Baltimore Center Stage Announces 2019-2020 Season

Baltimore Center Stage's upcoming season will mark the debut programming by Artistic Director Stephanie Ybarra.

Baltimore Center Stage today announce its upcoming season of mainstage plays to mark the debut programming under Artistic Director Stephanie Ybarra:

Miss You Like Hell
Book and lyrics by Quiara Alegría Hudes
Music and lyrics by Erin McKeown Directed by Rebecca Martínez
Sep 12–Oct 13, 2019
Everyone has baggage in this timely mother-daughter musical about escaping and belonging from the Pulitzer Prize-winning playwright who wrote the book for the Tony Award-winning production of In the Heights. Join Olivia and her mother on their cross-country road trip. Mothers may teach you where you come from—but they can be the trickiest things.

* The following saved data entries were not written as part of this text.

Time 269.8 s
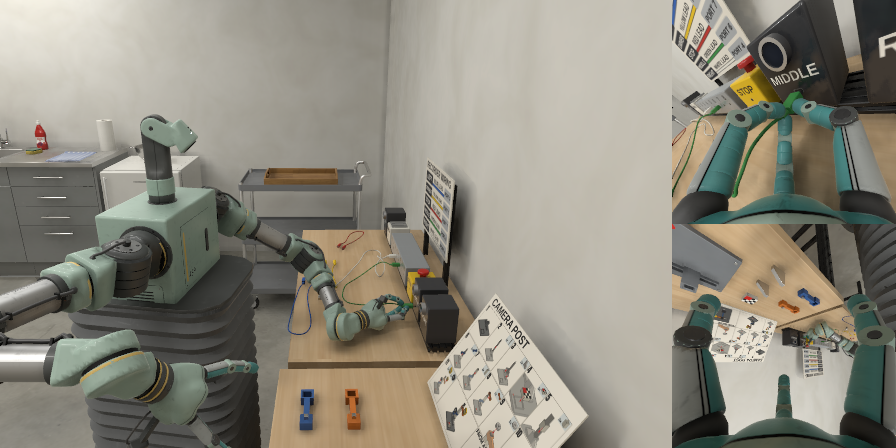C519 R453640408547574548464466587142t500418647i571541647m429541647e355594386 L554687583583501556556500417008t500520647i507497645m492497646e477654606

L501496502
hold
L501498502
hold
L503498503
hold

Thoughts of a Colored Man 
By Keenan Scott II
Directed by Taye Diggs
Co-production with Syracuse Stage In association with Brian Moreland and Ron Simons
Oct 10–Nov 10, 2019
Directed by renowned artist Taye Diggs, and written by Keenan Scott II, one of today’s boldest new voices, Thoughts of a Colored Man blends language, music, and dance. Welcome to the vibrant inner life of being Black, proud, and thriving in the 21st Century. Set over a single day, this richly theatrical mosaic goes beyond the rhythms of the basketball court and the boisterousness of the barbershop to shed brilliant light into the hearts and minds of a community of men searching for their most triumphant selves.

Men on Boats
By Jaclyn Backhaus
Directed by Jenny Koons
Nov 29–Dec 22, 2019
This off-Broadway hit tells a hilarious, true(ish) history of the Grand Canyon. We invite you along on a journey that throws the history book—and all the men inside it—out the window in this subversive retelling of the one-armed explorer John Powell and his exploration of the American West. Strap in for this uncharted, uproarious journey.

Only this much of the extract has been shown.